A ce jour, il semble que, conformément aux prédictions de la FTT, la récupération de représentations verbatim puisse être assimilée au processus de recollection. Il apparait aussi clairement, comme postulé par la FTT, que le processus de familiarité peut supporter les reconnaissances basées sur des représentations gist. Il semble toutefois que la récupération de représentations gist puisse ne pas être uniquement associée au processus de familiarité. En effet, un certain nombre de résultats suggèrent que la récupération de représentations gist peut parfois s’accompagner d’une expérience illusoire de remémoration consciente de l’évènement en question.

Comme indiqué au début de ce chapitre, il semble clair à présent que certaines des caractéristiques des processus ou représentations en mémoire sont comparables aux caractéristiques des deux formes de pensées que décrit l’UTT. Par exemple, d’après l’UTT, la pensée consciente, comme la recollection et les représentations verbatim, serait précise et aurait besoin de ressources cognitives pour opérer. A l’inverse, la pensée inconsciente, comme la familiarité, ne nécessiterait pas de ressources cognitives conscientes et, comme les représentations gist, pourrait intégrer un grand nombre d’information à partir de leur sens. Nous verrons dans le chapitre suivant que certaines variables qui influencent les processus et

les représentations en mémoire sont semblables à celles qui modèrent les modes de décision.

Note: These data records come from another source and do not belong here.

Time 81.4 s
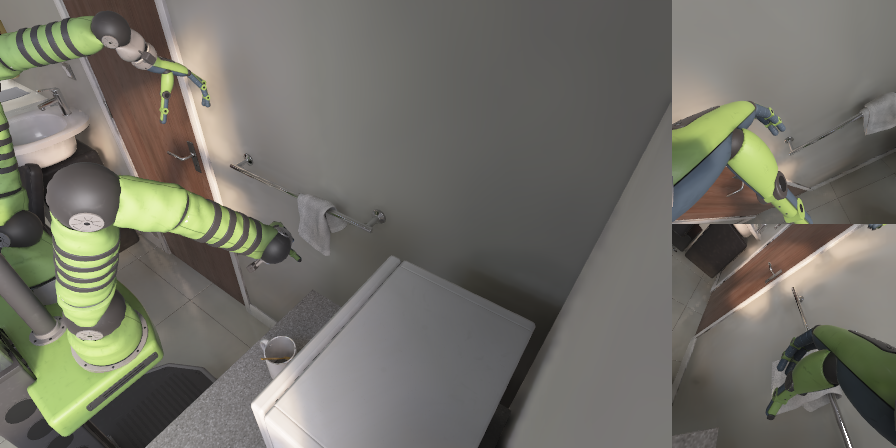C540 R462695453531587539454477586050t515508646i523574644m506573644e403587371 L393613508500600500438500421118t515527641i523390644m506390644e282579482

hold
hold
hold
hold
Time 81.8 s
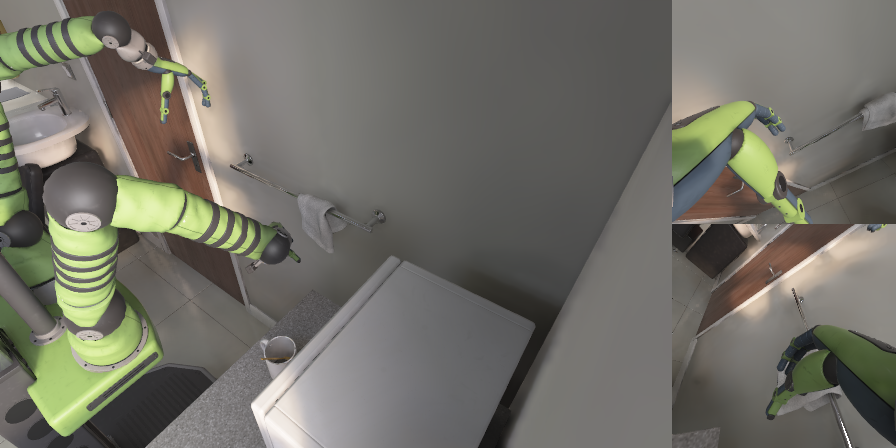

Dans ce chapitre, nous avons étudié deux modèles qui considèrent que la mémoire repose sur deux processus ou représentations distincts.

- Le modèle proposé par Jacoby (1991) distingue la recollection qui est décrite comme un processus de récupération contrôlée de l’information de la familiarité qui est décrite comme un processus de récupération automatique.

- La théorie des traces floues distingue les représentations verbatim qui sont littérales et précises des représentations gist qui reflètent le contenu sémantique des informations.

- Ces deux conceptions ont donné lieu à deux paradigmes expérimentaux permettant de séparer et de quantifier la contribution des deux processus ou représentations dans une même tâche.

- Les résultats issus de ces deux méthodologies ont montré que les deux types de processus ou représentations opèrent de façon indépendante lors de la récupération. La recollection et la récupération de représentations verbatim reposent sur des processus contrôlés qui ont besoin de ressources cognitives pour être mis en œuvre alors que la familiarité et la récupération de représentations gist sont moins affectées par les variations de la charge cognitive. La recollection et la récupération de représentations gist sont sensibles aux manipulations d’ordre conceptuel alors que la familiarité et la récupération de représentations verbatim le sont moins.

- La récupération de représentations verbatim peut être assimilée à la recollection. La récupération de représentations gist peut être associée à la familiarité mais pas uniquement. Il semblerait que la récupération de représentations gist puisse parfois être accompagnée de recollection.